From Tokens to Embodied Minds · Drill cards · Chapter 26
Drills
Computer vision foundations — CS231n, redux
10 atomic recall cards. Export to Anki and let spaced repetition do its slow work.
In Anki: File → Import, choose this TSV, set field separator to Tab, deck = Tokens to Embodied Minds · Ch 26, note type = Basic.
| Front | Back |
|---|---|
| What architectural innovation did ResNet introduce? | Skip connections: the input x is added directly to the block output F(x), so the network learns F(x) = H(x) - x (the residual). This prevents vanishing gradients through deep stacks. |
| How does ViT represent an image? | The image is split into fixed-size patches (e.g., 16x16 or 14x14 pixels), each linearly projected to a token embedding, then processed by a standard transformer encoder. |
| What is CLIP's pretraining objective? | Contrastive loss on 400M image-text pairs: embeddings of matched pairs are pulled together, mismatched pairs are pushed apart. This aligns vision and language feature spaces. |
| What does SigLIP change vs CLIP? | SigLIP replaces the softmax contrastive loss with a sigmoid loss on individual image-text pairs, eliminating the need for large-batch normalization and reducing training cost. |
| What pretraining data and objective does DINOv2 use? | 142M curated images (LVD-142M), self-supervised learning with masked image modeling and self-distillation from a teacher ViT. No language data. |
| Why is DINOv2 preferred over CLIP for object localization in manipulation? | DINOv2's dense self-supervised features provide patch-level spatial precision for object boundaries and depth cues.
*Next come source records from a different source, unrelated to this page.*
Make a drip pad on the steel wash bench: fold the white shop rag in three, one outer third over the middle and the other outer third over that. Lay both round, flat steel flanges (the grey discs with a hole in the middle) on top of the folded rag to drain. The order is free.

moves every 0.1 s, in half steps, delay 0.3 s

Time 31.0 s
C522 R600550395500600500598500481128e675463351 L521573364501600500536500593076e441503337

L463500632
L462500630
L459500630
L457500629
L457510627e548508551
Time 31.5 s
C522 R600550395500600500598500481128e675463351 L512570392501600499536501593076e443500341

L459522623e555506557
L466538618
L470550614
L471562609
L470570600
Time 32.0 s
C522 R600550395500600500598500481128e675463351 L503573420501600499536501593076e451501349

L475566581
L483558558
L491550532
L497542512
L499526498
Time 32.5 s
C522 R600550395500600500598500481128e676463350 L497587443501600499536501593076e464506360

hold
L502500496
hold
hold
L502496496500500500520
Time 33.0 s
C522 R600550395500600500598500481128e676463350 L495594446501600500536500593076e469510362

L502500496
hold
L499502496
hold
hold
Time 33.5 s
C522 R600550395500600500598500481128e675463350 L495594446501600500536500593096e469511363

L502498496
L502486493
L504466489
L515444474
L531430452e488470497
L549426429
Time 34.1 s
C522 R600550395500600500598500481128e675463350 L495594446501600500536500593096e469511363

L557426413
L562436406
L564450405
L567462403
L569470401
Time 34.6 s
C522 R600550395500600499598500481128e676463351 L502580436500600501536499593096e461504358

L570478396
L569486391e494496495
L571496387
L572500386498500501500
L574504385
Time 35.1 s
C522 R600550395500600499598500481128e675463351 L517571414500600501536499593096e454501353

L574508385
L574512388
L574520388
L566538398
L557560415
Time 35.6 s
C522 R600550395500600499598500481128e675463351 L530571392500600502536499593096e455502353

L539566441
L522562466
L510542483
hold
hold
CLIP's global contrastive objective optimizes for image-level semantics, not fine-grained spatial queries. |
| Which vision encoders does OpenVLA fuse? | DINOv2 ViT-B/14 (dense spatial) and SigLIP ViT-So400M (language-aligned), concatenated before the Llama 2 backbone. |
| What is the parameter count of OpenVLA vs RT-2-X, and how does task success compare? | OpenVLA: 7B parameters. RT-2-X: 55B parameters. OpenVLA beats RT-2-X by 16.5 percentage points absolute task success across 29 tasks. |
| Which vision encoder does GR00T N1.5 use? | Eagle 2.5 as the frozen VLM backbone (NVIDIA Research, June 11, 2025). Eagle 2.5 is a language-aligned vision encoder, serving the same role as SigLIP in OpenVLA. |
| What is a linear probe and when does it fail? | A linear probe trains only a linear classifier on top of frozen pretrained features. It fails (relative to full fine-tune) when the pretrained feature space does not separate the target classes well — common when domain shift is large (e.g., web-pretrained features on robot-camera household objects). |